KVBB und GZB diskutieren Zukunft der ambulanten Versorgung und Vergütungsproblematik in Brandenburg an der Havel

Vertreter der Kassenärztlichen Vereinigung Brandenburg und des Gesundheitszentrums diskutierten über die Zukunft der ambulanten Versorgung und die aktuelle Vergütungsproblematik

Vertreterinnen der Kassenärztlichen Vereinigung Brandenburg (KVBB) haben kürzlich das Gesundheitszentrum Brandenburg an der Havel (GZB) besucht. Unter dem Titel „KVBB-Vorstand meets GZB“ trafen sich die KVBB-Vorstandsvorsitzende Catrin Steiniger und Anke Speth, Präsidentin der Vertreterversammlung der KVBB, mit der GZB-Geschäftsführung Dr. med. Milena Schaeffer-Kurepkat und Felix Richter. Im Mittelpunkt des gut zweistündigen Austauschs stand die Zukunft der ambulanten Versorgung in der Stadt.

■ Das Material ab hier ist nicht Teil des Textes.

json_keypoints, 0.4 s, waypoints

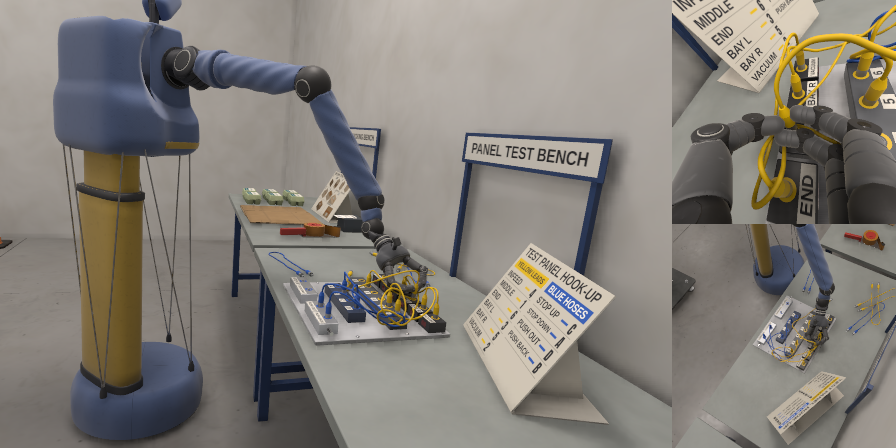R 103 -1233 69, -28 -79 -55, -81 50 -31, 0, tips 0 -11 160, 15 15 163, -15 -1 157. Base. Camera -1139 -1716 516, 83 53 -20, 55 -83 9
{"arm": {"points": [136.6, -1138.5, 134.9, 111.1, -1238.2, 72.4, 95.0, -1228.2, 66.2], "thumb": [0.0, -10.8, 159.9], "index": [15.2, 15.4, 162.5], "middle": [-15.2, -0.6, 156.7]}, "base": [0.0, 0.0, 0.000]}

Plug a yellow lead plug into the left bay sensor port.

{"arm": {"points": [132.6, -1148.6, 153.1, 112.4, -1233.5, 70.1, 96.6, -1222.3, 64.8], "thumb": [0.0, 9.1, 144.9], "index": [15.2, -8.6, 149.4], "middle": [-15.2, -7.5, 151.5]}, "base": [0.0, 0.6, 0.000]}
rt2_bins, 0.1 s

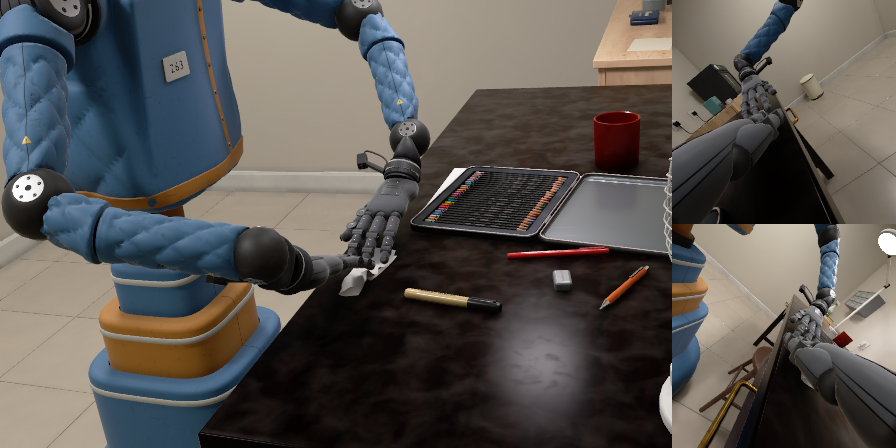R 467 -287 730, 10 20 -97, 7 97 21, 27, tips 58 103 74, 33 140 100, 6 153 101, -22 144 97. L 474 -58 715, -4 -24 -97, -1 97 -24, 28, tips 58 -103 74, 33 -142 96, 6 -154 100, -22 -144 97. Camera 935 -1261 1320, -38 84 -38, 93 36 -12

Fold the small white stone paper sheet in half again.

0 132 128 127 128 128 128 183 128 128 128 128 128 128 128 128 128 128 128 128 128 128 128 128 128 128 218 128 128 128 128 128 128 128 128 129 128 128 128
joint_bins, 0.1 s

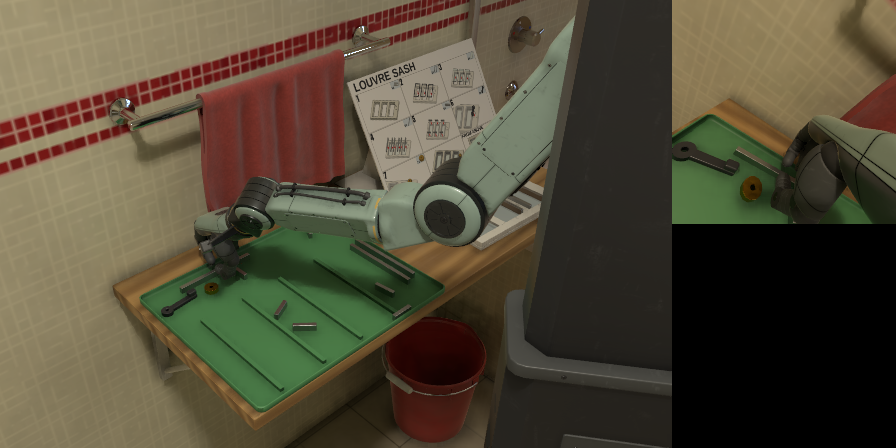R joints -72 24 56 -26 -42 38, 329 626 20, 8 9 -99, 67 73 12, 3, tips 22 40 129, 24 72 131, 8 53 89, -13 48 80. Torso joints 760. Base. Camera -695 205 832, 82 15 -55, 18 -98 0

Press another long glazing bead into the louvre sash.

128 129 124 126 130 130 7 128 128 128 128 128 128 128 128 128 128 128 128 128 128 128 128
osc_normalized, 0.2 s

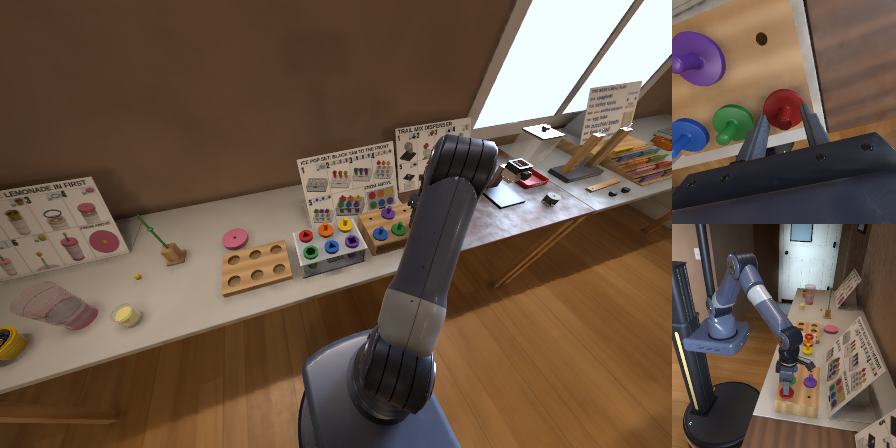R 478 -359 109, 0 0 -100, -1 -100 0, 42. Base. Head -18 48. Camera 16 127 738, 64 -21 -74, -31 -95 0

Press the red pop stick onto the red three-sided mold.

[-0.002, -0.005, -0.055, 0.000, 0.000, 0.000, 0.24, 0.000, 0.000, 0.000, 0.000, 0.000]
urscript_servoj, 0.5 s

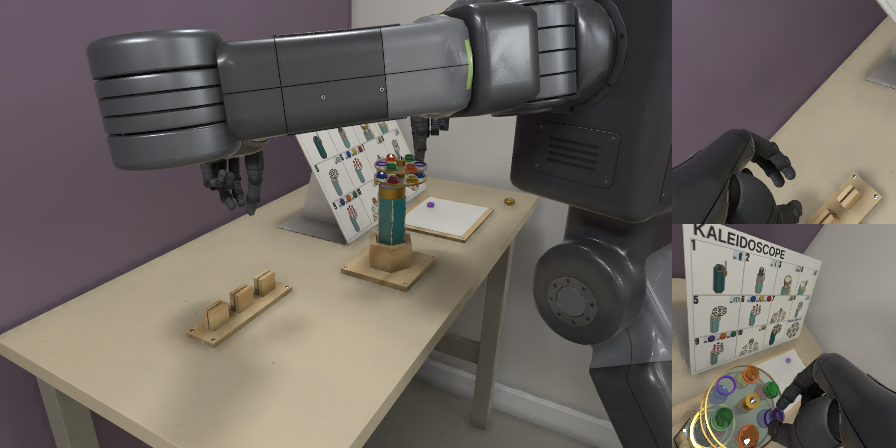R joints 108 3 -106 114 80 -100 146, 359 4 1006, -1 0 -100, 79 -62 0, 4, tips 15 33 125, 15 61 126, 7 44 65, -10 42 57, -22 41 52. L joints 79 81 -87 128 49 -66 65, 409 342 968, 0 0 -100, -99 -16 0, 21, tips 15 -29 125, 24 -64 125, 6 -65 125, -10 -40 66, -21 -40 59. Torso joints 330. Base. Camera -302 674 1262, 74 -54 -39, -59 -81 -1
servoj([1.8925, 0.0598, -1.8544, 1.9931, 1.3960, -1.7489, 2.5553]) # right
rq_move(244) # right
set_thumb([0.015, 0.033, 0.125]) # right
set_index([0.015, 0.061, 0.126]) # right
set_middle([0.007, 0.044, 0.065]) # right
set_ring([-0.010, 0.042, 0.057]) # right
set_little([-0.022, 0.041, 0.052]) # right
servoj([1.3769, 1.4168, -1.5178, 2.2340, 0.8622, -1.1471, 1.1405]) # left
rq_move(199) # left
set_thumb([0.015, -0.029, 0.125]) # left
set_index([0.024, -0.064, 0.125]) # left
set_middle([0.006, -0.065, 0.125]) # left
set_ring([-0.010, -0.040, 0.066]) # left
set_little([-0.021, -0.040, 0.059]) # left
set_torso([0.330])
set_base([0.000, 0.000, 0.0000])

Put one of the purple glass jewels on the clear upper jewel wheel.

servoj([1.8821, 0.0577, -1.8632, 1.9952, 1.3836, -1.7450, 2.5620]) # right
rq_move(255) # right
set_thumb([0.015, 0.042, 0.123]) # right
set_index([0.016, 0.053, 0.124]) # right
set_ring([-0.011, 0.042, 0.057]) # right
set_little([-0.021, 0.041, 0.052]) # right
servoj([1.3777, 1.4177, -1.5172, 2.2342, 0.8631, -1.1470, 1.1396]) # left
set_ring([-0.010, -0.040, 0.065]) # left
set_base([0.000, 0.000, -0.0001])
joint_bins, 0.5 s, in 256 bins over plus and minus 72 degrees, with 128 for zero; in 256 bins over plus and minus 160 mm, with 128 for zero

Wachsende Verantwortung und strukturelle Verankerung

Diskutiert wurde der stetig wachsende Versorgungsauftrag des GZB als Medizinisches Versorgungszentrum (MVZ). Seit 2013 hat sich die Zahl der Kassenarztsitze des Zentrums mehr als verdoppelt. Das GZB ist seit 2005 eine hundertprozentige Tochter des kommunalen Universitätsklinikums Brandenburg an der Havel und betreibt fünf MVZ an elf Standorten in Brandenburg an der Havel und Umgebung. Mit rund 40 KV-Sitzen, zwei D-Arzt-Zulassungen und 16 Fachrichtungen – von haus- und fachärztlichen Praxen bis zu diagnostischen Instituten für Laboratoriumsmedizin, Pathologie, Nuklearmedizin und Radiologie – ist das Zentrum eine zentrale Säule der regionalen Gesundheitsversorgung. Rund 270 Menschen sind dort beschäftigt, etwa 60 davon als Ärzte. Allein im Jahr 2025 zählte das Zentrum rund 291.000 Behandlungsfälle.

Ein zentrales Thema des Gesprächs war die aus Sicht des GZB unzureichende Vergütung ärztlicher und diagnostischer Leistungen. Laut Angaben des GZB blieben im Jahr 2025 rund 1,08 Millionen Euro unbezahlt. Mit Blick auf das geplante GKV-Beitragsstabilisierungsgesetz, das erst am 10. Juli 2026 vom Bundestag beschlossen wurde, dürfte sich die Lage nach Einschätzung des Zentrums weiter zuspitzen. Felix Richter führte aus, dass die aktuelle Vergütungssystematik mit dem tatsächlichen Versorgungsauftrag nicht mehr Schritt halte. Als MVZ-Träger, der sowohl ambulante als auch stationäre Leistungen erbringt, ist das GZB von den Änderungen im Vergütungsrecht besonders betroffen.

Ausbildung und Vernetzung als Erfolgsfaktoren

Die Geschäftsführung stellte zudem die Entwicklung des GZB seit der Übernahme der ersten Praxis im Jahr 2002 vor. Die Gründung des Zentrums war damals eine Reaktion auf den Ärztemangel, die spätere Integration in das Universitätsklinikum 2005 galt als strategische Weichenstellung. Ein weiterer Schwerpunkt liegt auf der Ausbildungsverantwortung: 15 Ärztinnen und Ärzte sind in elf Fachrichtungen zur Weiterbildung befugt. Hinzu kommt ein eigener Ausbildungsgang für Medizinische Fachangestellte, der 2026 in den vierten Jahrgang startet.

Catrin Steiniger, die seit 2023 die KVBB führt, verwies darauf, dass Netzwerkstrukturen wie die des GZB zeigten, wie ambulante Versorgung in der Fläche funktionieren könne. Anke Speth, selbst leitende Ärztin einer Poliklinik und Präsidentin der VIII. Vertreterversammlung der KVBB, sprach von einem willkommenen Erfahrungsaustausch. Beide Seiten betonten die Notwendigkeit einer engeren Verzahnung von stationärer und ambulanter Versorgung und wollen den Dialog in den kommenden Monaten fortsetzen.